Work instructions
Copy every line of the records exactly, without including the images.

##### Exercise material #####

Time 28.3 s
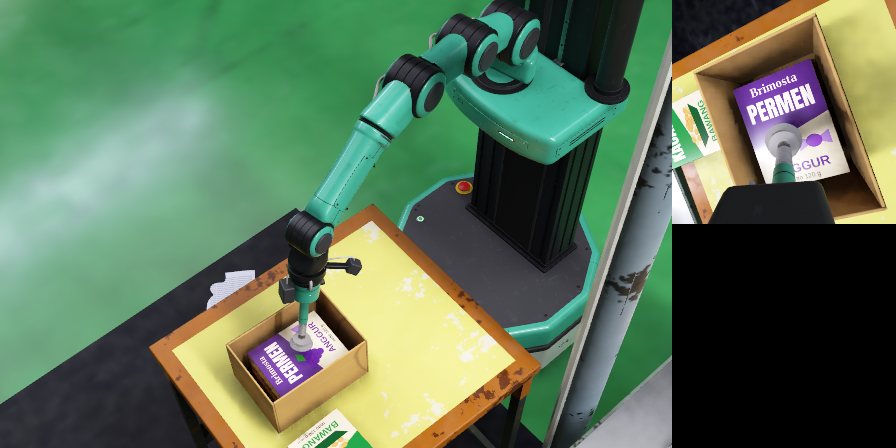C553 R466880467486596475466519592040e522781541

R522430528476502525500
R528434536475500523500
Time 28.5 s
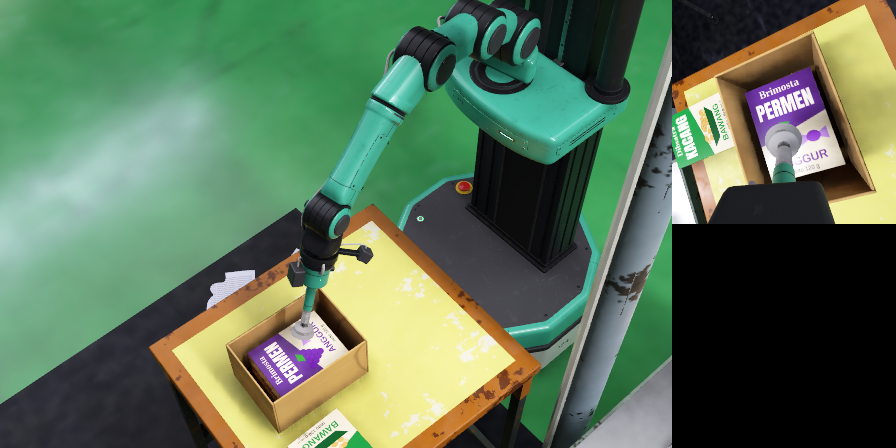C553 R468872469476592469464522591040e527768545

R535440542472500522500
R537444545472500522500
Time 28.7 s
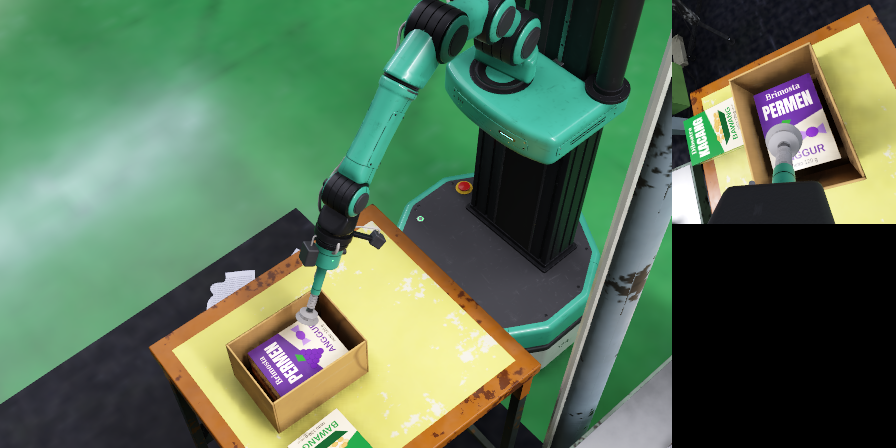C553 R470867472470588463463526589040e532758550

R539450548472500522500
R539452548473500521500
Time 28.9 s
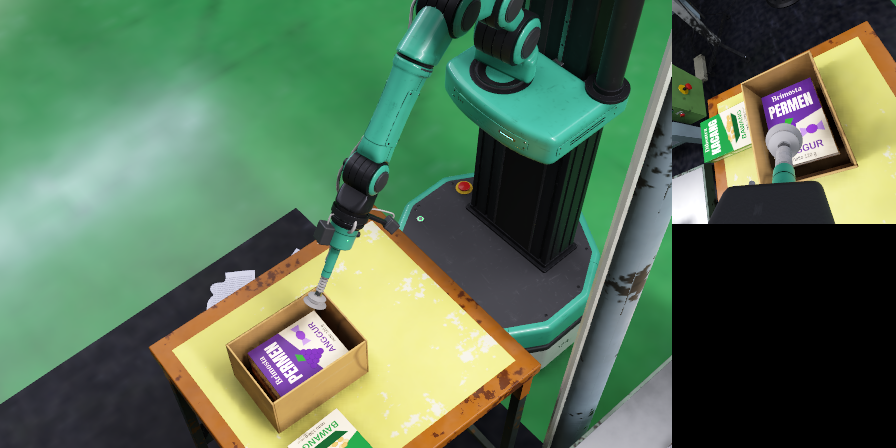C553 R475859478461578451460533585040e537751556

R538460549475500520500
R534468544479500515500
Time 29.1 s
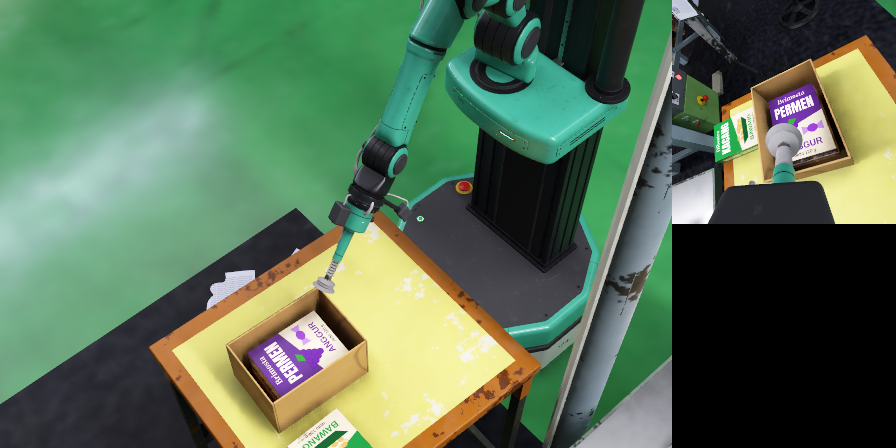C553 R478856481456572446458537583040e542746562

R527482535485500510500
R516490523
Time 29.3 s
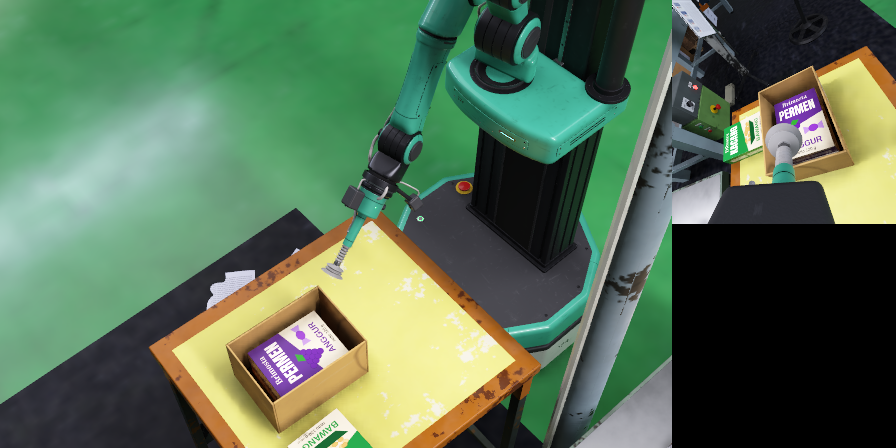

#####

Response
Time 28.3 s
C553 R466880467486596475466519592040e522781541

R522430528476502525500
R528434536475500523500
Time 28.5 s
C553 R468872469476592469464522591040e527768545

R535440542472500522500
R537444545472500522500
Time 28.7 s
C553 R470867472470588463463526589040e532758550

R539450548472500522500
R539452548473500521500
Time 28.9 s
C553 R475859478461578451460533585040e537751556

R538460549475500520500
R534468544479500515500
Time 29.1 s
C553 R478856481456572446458537583040e542746562

R527482535485500510500
R516490523
Time 29.3 s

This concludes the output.